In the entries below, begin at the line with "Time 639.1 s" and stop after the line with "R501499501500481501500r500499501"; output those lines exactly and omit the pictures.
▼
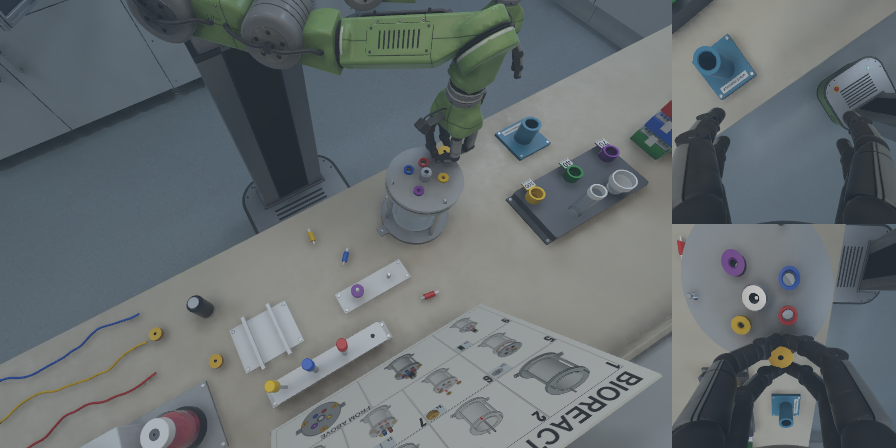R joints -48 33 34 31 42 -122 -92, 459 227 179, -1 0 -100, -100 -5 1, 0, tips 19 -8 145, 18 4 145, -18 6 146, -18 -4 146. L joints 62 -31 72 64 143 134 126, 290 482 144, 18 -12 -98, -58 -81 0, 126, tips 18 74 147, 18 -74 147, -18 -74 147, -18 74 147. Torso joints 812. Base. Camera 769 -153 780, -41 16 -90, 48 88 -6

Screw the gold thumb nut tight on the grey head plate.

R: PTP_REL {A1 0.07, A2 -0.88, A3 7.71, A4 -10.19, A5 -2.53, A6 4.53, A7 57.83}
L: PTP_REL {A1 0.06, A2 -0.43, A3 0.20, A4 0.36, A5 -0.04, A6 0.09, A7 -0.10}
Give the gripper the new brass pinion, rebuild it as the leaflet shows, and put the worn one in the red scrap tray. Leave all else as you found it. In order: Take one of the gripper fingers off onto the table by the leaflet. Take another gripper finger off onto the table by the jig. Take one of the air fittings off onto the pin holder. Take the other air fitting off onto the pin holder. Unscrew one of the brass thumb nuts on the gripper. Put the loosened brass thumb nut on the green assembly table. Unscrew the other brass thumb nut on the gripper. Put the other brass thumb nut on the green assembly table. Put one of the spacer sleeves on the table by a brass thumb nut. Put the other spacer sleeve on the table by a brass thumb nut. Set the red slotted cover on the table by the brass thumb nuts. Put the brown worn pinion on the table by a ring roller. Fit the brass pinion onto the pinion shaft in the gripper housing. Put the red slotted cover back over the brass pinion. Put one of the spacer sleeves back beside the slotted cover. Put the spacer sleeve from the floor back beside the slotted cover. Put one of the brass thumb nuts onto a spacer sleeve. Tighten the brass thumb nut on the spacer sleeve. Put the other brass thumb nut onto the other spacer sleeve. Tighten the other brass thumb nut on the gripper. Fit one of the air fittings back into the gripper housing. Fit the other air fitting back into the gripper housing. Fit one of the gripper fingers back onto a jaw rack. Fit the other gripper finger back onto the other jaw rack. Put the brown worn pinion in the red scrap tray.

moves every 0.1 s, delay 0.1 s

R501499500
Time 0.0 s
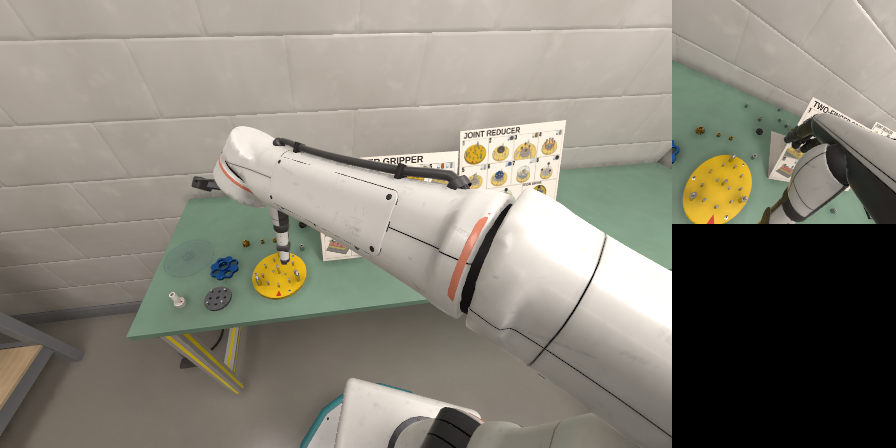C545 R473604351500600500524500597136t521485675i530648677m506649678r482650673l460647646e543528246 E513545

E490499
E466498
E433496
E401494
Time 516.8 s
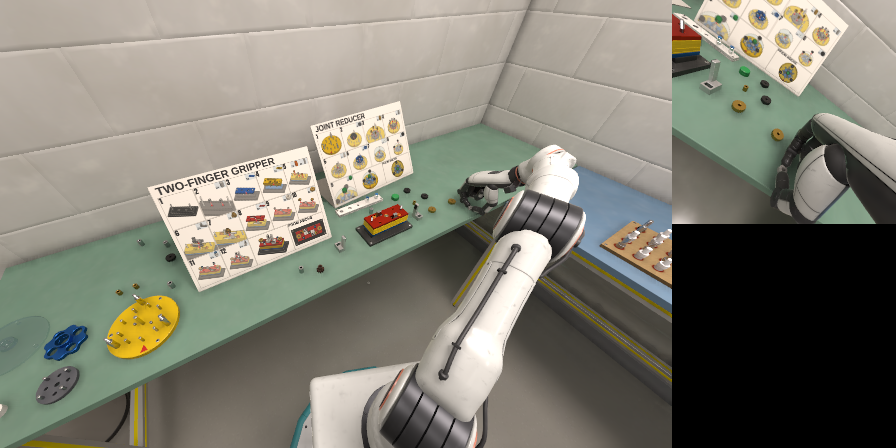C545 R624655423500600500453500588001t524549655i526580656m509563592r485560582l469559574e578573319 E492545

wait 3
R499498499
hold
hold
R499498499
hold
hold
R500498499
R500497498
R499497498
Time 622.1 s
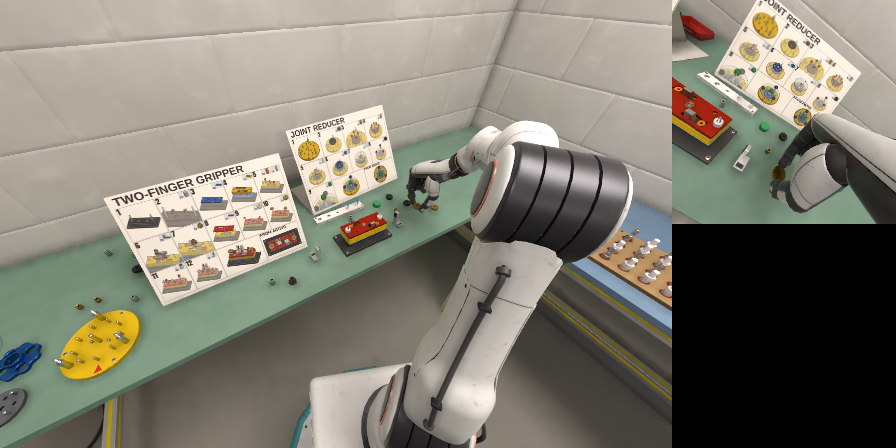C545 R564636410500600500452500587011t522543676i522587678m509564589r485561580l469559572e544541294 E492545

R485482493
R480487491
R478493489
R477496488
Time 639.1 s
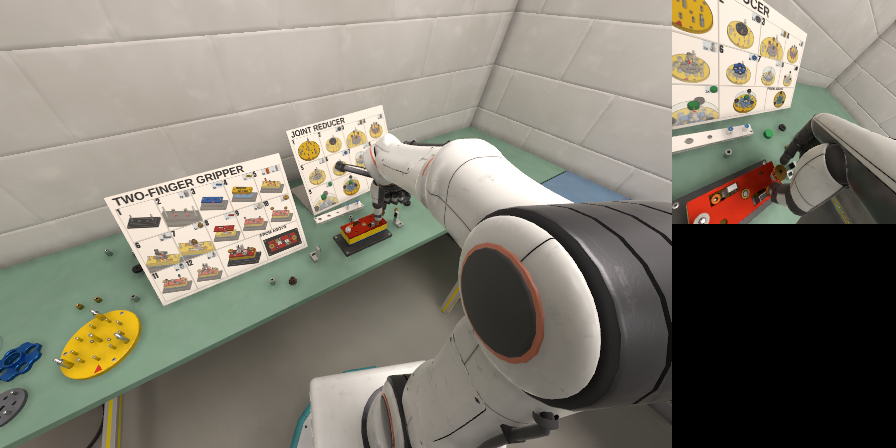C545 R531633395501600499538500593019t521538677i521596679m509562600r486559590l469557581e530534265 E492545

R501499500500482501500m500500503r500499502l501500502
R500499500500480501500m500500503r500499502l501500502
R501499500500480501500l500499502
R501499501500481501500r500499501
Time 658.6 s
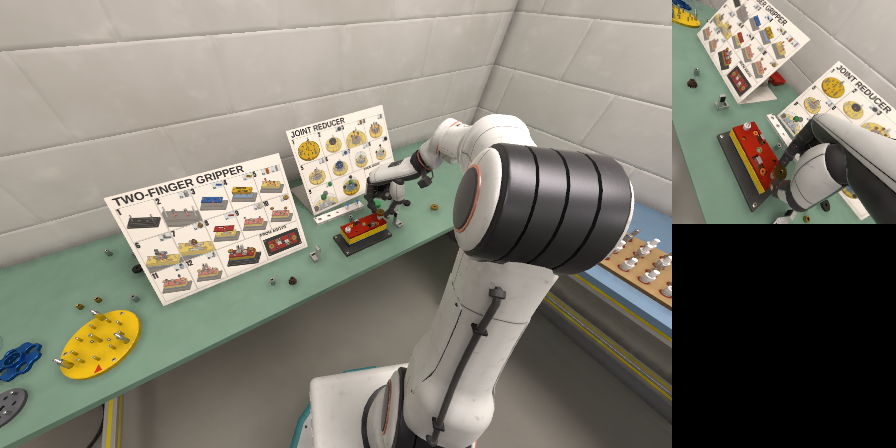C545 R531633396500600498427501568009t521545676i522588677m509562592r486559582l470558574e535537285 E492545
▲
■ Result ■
Time 639.1 s
C545 R531633395501600499538500593019t521538677i521596679m509562600r486559590l469557581e530534265 E492545

R501499500500482501500m500500503r500499502l501500502
R500499500500480501500m500500503r500499502l501500502
R501499500500480501500l500499502
R501499501500481501500r500499501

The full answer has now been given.